This is about collecting information about the subject of the treat.
What I do need from skimmerless reefers, from those who never had a skimmer or have removed it since a long period, minimum a year, is information about the accumulation of nutrients in their systems and what they are feeding, protein content, from marine origin or not, etc..

Information about how skimmerless reefers manage their tank, how the bio-load and carrying capacity is managed, filtration?

All info is welcome.
2+ years. 10 gallon IM NUVO AIO

Equipment is a return pump and heater and ATO. Filter sock is changed monthly-ish.

Bubble tip anemones and flower/rock/maxi/mini anemones and sexy shrimp.

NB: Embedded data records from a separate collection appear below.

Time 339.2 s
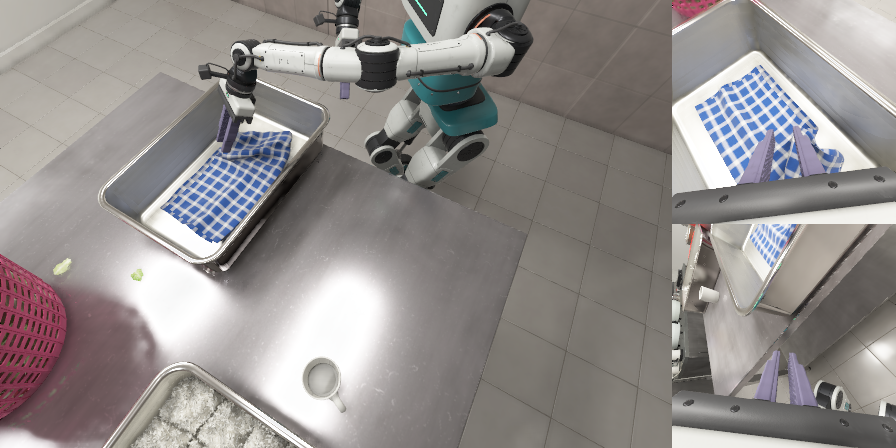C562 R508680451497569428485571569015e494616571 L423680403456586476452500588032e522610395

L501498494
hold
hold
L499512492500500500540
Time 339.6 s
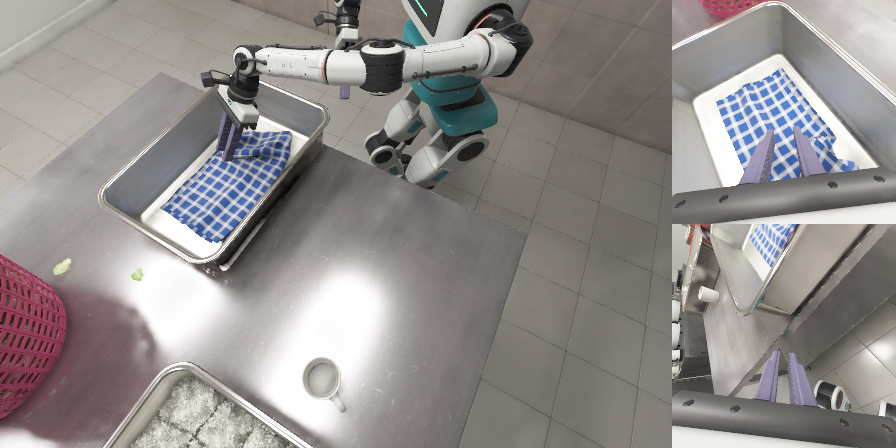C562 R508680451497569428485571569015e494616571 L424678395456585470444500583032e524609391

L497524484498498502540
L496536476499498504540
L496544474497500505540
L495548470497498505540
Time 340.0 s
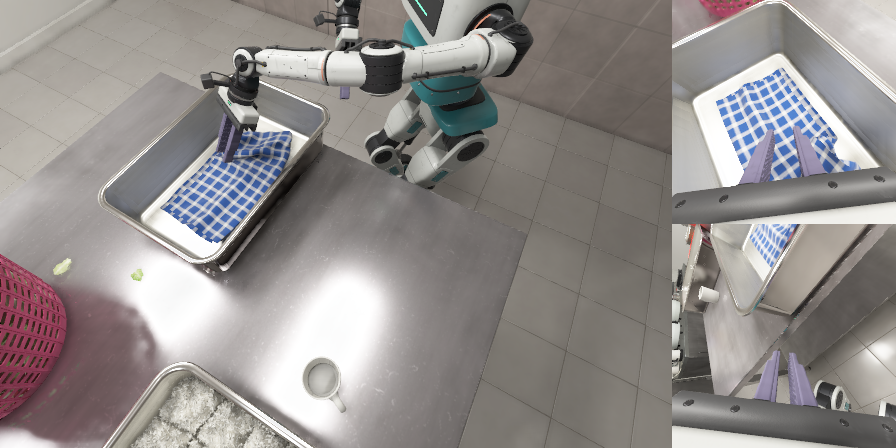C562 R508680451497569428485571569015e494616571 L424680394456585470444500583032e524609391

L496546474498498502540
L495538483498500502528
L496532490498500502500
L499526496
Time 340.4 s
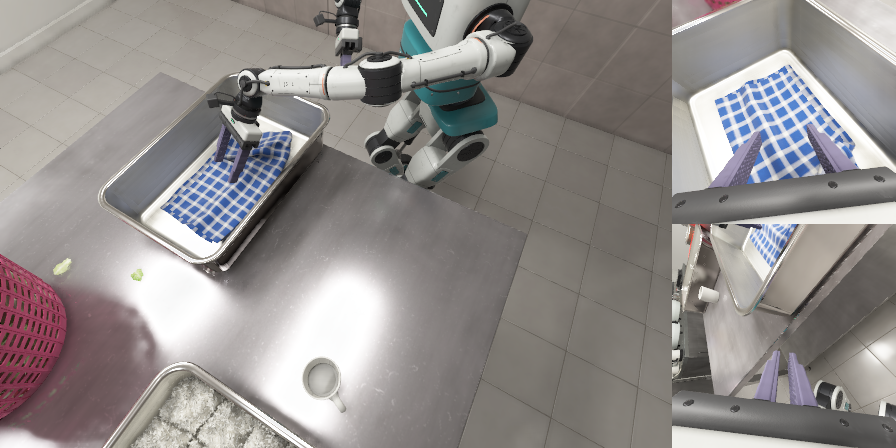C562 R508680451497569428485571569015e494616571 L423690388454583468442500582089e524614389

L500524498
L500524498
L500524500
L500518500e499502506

I think there’s a snail in there.

Water change of a gallon or so every 6 months if I feel like it.

Glass is scraped weekly.

10-15lbs of Gulf Live Rock and a 2” sand bed.

I broadcast feed a mysis shrimp cube weekly and 1/2-1tsp of dry food daily.

things I don’t know: my salinity, nitrates, phosphates, Ph, magnesium, calcium, and up until last weekend, the temperature.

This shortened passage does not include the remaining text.